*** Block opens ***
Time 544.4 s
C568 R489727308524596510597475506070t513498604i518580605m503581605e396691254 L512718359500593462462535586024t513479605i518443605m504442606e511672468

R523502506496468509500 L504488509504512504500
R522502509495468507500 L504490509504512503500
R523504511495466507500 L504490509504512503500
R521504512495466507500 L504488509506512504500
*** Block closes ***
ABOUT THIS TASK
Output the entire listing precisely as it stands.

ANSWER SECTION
Time 544.4 s
C568 R489727308524596510597475506070t513498604i518580605m503581605e396691254 L512718359500593462462535586024t513479605i518443605m504442606e511672468

R523502506496468509500 L504488509504512504500
R522502509495468507500 L504490509504512503500
R523504511495466507500 L504490509504512503500
R521504512495466507500 L504488509506512504500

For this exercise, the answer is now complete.